We use the built-in procedure memq(e, li) which returns the remainder of the list starting with 'e', or #f otherwise.

>(modify-list! (list 1 2 3 4) 4 2)

1234234234…

>(modify-list! (list 1 2 3 4) 2 4)

124 (non-circular)
3. Meta-circular environment based interpreter for imperative programming

Example 6


A reminder: In the imperative programming evaluator, support for set! expressions is added, which gives motivation for supporting while expressions. For example,

Syntax: (while


)
>(define x 0)

>(define n 4)

>(while (> n 0)

(begin (set! x (+ x n))

(set! n (- n 1))) )

>x

10


Question1: Can a while expression be supported in a functional programming evaluator?
Question2: Can while be defined as a user procedure (in the imperative model)?
Example,

>(env-eval '(define x 0) t-g-e)

>(env-eval '(define n 4) t-g-e)

>(env-eval '(while (> n 0)

(begin

(set! x (+ x n))



(set! n (- n 1))) )

t-g-e)


ok

>(env-eval x t-g-e)

10
Add ASP procedures

(define while?

(lambda (exp) (tagged-list? exp 'while)))

(define while-pred

(lambda (exp) (car (get-content exp))))

(define while-body

(lambda (exp) (cadr (get-content exp))))

Option 1 – Adding while as a derived expression (syntactic sugar):


  1. Add to derived?

(define derived?

(lambda (exp)

(or … (while? exp))))


  1. Add to shallow-derive

(define shallow-derive

(lambda (exp)

(cond … ((while? exp) (while->iteration-expression exp)))))

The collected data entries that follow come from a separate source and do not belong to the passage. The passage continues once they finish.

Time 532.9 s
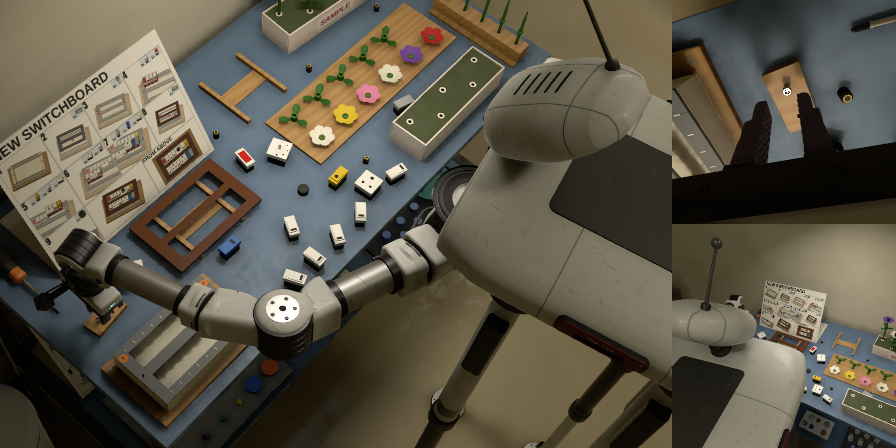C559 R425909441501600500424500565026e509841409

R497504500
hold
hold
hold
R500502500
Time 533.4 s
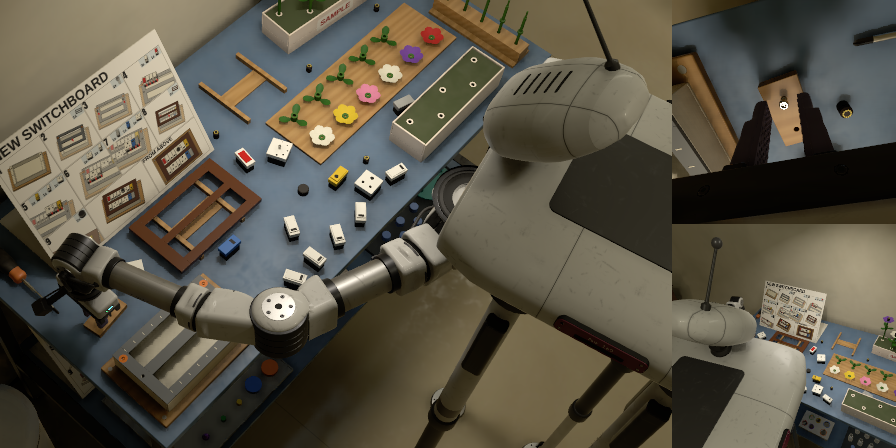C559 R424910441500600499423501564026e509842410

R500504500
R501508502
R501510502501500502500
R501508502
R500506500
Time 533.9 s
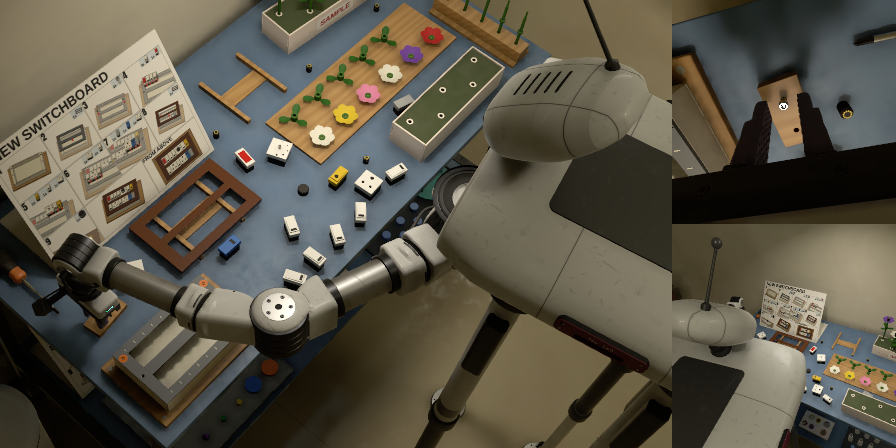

  1. Add the translation procedure: while->iteration-expression


First try:

(while (> n 0)

(begin (set! x (+ x n))

(set! n (- n 1))))


Is translated to

(letrec ((iter (lambda ()

(if (> n 0)

(begin


(begin (set! x (+ x n))

(set! n (- n 1)))

(iter))

'ok))))


(iter))

But: There is a problem with this translation. What if iter is already used in the expression? For example,


(while (> (iter n) 0)

(set! n (- n (iter n))))


Is translated to

(letrec ((iter (lambda ()

(if (> (iter n) 0))

(begin


(set! n (- n (iter n)))

(iter))


'ok))))

(iter))


Second try:

(let ((pred (lambda () (> (iter n) 0)))

(body (lambda () (set! n (- n (iter n))))))

(letrec ((iter (lambda ()

(if (pred)

(begin (body) (iter))

'ok))))

(iter)))
The local variable iter does not collide with the outer definition.


The translation procedure:

(define while->iteration-expression

(lambda (exp)

(let ((pred (make-lambda '() (list (while-pred exp))))

(body(make-lambda '() (list (while-body exp)))))

(make-let

(list (list 'body body) (list 'pred pred))

(make-letrec

(list (list 'iter (make-lambda '()

(list (make-if (make-application 'pred '() )

(make-begin (list (make-application 'body '())

(make-application 'iter '())))

'(quote ok))))))

(make-application 'iter '()))))))



Option 2 - Add while as a special form to env-eval:


  1. Add while to the special-form? procedure.

(define special-form?

(lambda (exp)

(or (quoted? exp) (lambda? exp) ... (while? exp))))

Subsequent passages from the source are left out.